Marc de Seyssel, dans ses Mémoires de randonneur, raconte d'ailleurs une excursion paradisiaque avant guerre : des villages sans constructions démesurées, le lac naturel de Tignes posé dans des prairies vierges. L'enlaidissement de la montagne es devenu depuis 50 ans une donnée objective des Alpes françaises.
Revendiquer le droit de se perdre revient à resister au tourisme comme à la névrose sécuritaire. Marcher dans la conscience des risques que la montagne, encore heureux, impose à celui qui la fréquente.

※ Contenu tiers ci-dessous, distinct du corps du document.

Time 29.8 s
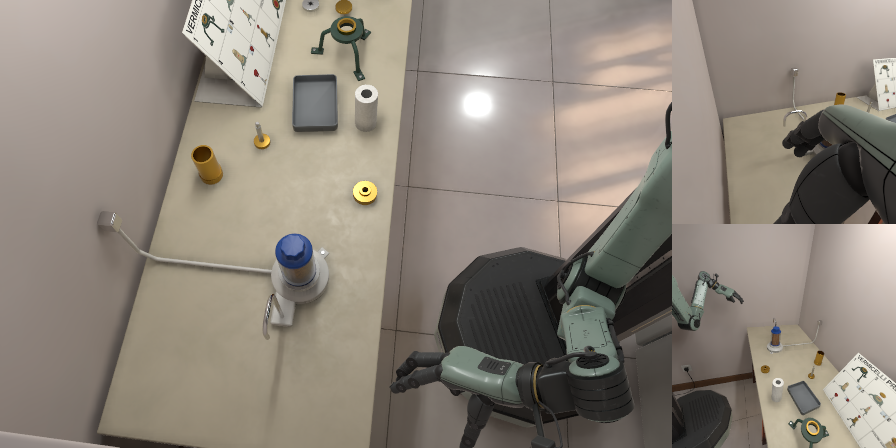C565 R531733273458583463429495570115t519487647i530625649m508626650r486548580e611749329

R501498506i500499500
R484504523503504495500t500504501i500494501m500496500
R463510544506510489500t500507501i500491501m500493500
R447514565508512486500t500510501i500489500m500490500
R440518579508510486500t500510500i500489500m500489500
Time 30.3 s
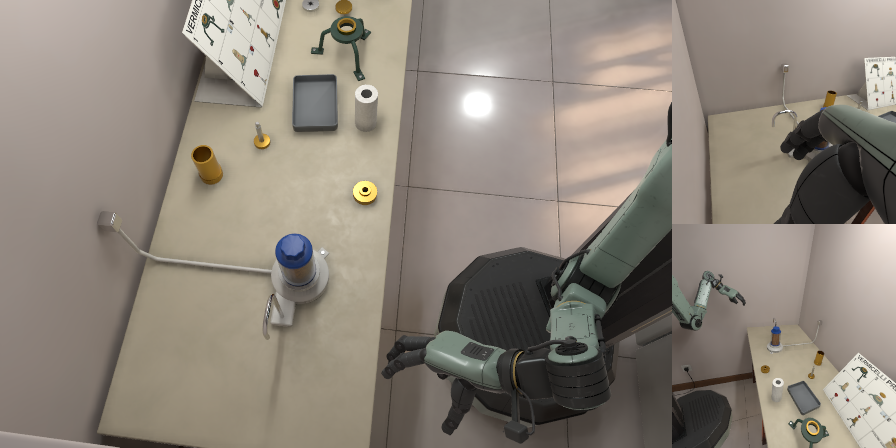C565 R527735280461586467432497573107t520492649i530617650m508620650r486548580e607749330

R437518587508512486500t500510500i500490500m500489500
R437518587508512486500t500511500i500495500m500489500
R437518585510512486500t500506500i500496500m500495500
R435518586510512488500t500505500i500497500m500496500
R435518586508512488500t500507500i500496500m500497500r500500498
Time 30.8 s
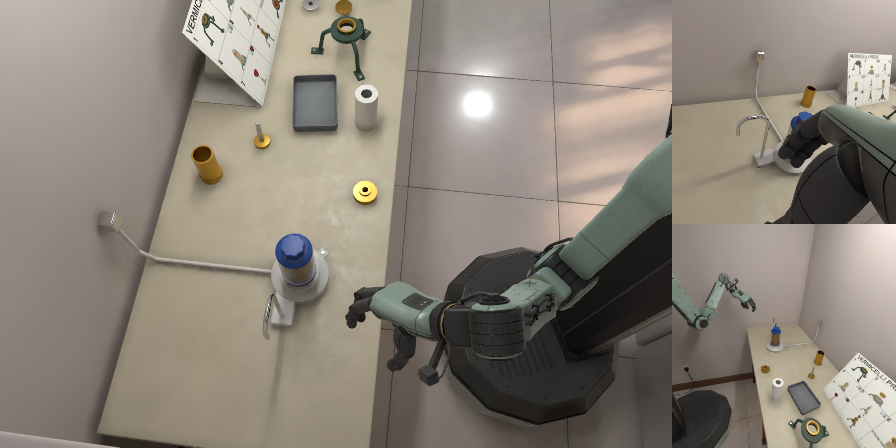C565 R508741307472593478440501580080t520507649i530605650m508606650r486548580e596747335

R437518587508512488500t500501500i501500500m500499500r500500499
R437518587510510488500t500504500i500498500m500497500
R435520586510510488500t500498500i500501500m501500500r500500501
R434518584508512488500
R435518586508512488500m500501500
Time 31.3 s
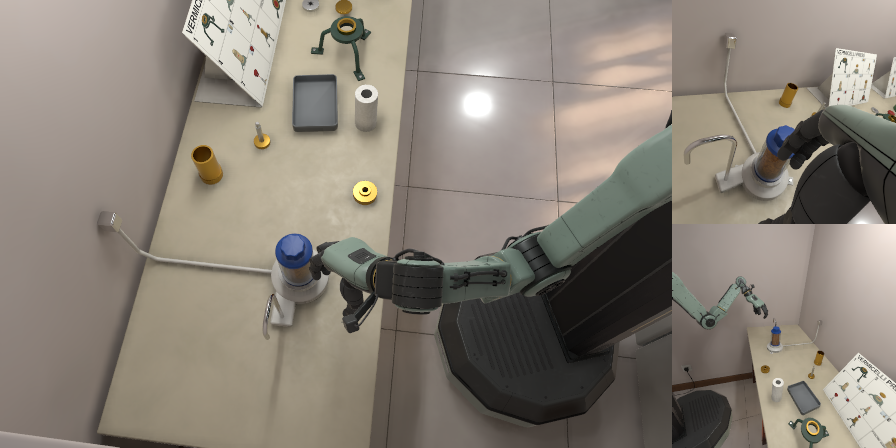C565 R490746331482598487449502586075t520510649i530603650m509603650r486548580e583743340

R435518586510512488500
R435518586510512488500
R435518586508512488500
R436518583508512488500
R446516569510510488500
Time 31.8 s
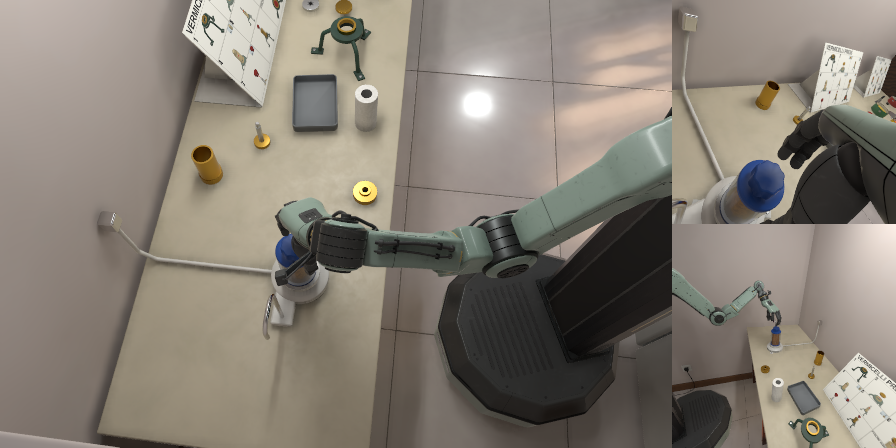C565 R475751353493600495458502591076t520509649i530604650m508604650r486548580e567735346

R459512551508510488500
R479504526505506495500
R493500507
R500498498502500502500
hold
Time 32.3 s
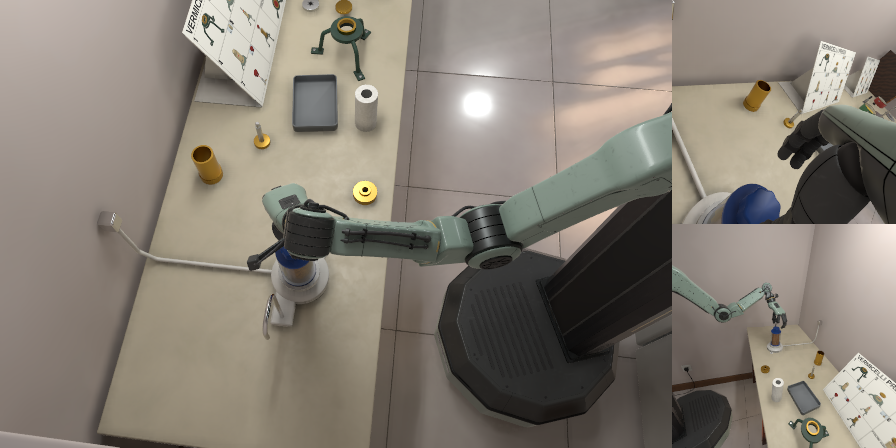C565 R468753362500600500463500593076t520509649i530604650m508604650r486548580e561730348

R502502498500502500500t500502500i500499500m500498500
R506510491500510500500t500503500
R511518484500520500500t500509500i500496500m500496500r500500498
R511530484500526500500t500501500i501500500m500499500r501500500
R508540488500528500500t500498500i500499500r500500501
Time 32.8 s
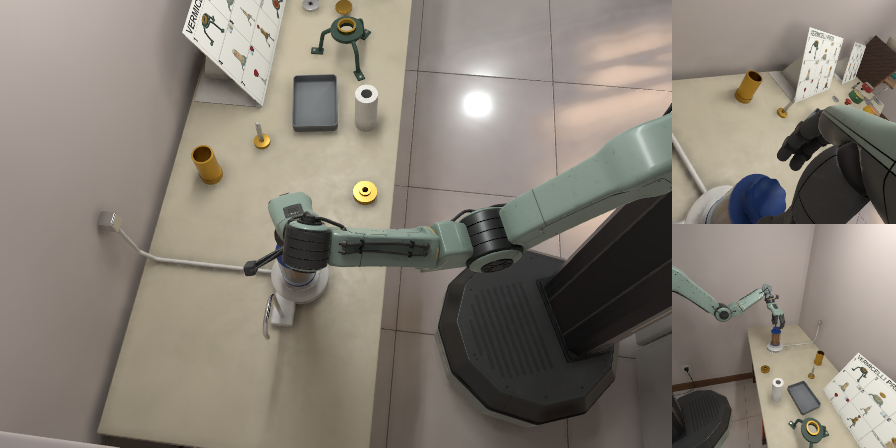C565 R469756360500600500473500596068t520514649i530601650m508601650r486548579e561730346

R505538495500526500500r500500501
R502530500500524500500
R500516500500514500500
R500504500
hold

Jamais je n'ai tant pensé, tant existé, tant vécu, tant été moi, si j'ose dire ainsi, que dans les voyages que j'ai faits seul et à pied. La marche a quelque chose qui anime et avive mes idées ; je ne puis presque penser quand je reste en place ; il faut que mon corps soit en branle pour y mettre mon esprit. La vue de la campagne, le grand air, la bonne santé que je gagne en marchant, la liberté des mouvements, l'éloignement de tout ce qui me fait sentir ma dépendance, de tout ce qui appelle à ma situation, tout cela dégage mon âme, me donne une plus grande audace de penser, me jette en quelque sorte dans l'immensité des êtres pour les combiner, les choisir, me les approprier à mon gré, sans gêne et sans crainte. Je dispose en maître de la nature entière.
Jean-Jacques Rousseau
Au col du Palet, après 1/4 d'heure de marche, c'est la stupeur. On passe sans transition des alpages sauvages à la station de ski de Tignes, 600 mètres en contrebas.

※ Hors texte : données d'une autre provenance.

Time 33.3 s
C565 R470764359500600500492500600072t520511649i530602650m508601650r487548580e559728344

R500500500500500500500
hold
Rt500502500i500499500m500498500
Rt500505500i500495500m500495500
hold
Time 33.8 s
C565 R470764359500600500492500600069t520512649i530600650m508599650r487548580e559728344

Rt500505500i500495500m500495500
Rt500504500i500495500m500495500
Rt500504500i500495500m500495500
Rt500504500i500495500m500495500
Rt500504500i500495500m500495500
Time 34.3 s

Finalement tout se passe toujours bien, ou du moins se passe. Selon un calme mais puissant sentiment d’être-là, à une place montagneuse que mon corps et mon esprit vont chercher loin, dans ma jeunesse, et réoccupent naturellement aujourd’hui. La marche est plus forte que moi, et j’aime ce sentiment, telle une forme de dépendance à l’enfance. Ce n’est pas un amour passionné, plutôt celui qu’on éprouve pour une vieille maîtresse. J’ai fini par admettre être plus faible que la marche qui me prend (…)
Chamonix n'a guère de charme, c'est une sorte de Deauville des Alpes. Enormément de touristes, la plupart déambulent en ville en tenue de randonneur, voire d'alpiniste. Cela me fait penser aux Dupont et Dupond de Tintin revus par Samivel dans un épisode où les jumeaux iraient à la montagne avec leur équipement flambant neuf.
Soudain, en pleine montée, me voici doublé par un coureur à pied, lancé comme une fusée, en short et tenue légère, qui semble prendre le GR 5 pour une piste d'athlétisme. Puis en voici un deuxième, un troisième... J'ai l'impression d'être un éléphant. Pour eux, le relief est un terrain de jeu post-moderne : une course contre la montre qui ignore le degré de la pente et finit par mettre entre parenthèses la montagne elle-même. Cela témoigne d'un manque évident de respect, qui caractérise bien la vulgarité contemporaine : réduire la montagne à une simple piste d'athlétisme.
C'est ma première nuit en refuge, avec ce que j'aime, le bois partout, à toucher, à sentir, la nappe vichy sur laquelle le gardien bourru vous sert soupe, ragoût-polenta, Beaufort, tarte aux pommes à 19 h 30 précises. Et ce que je n'aime pas: le dortoir collectif, son extinction des feux à 21 h 30, son concert de mamies ronfleuses et son ballet nocturne de papys pisseurs.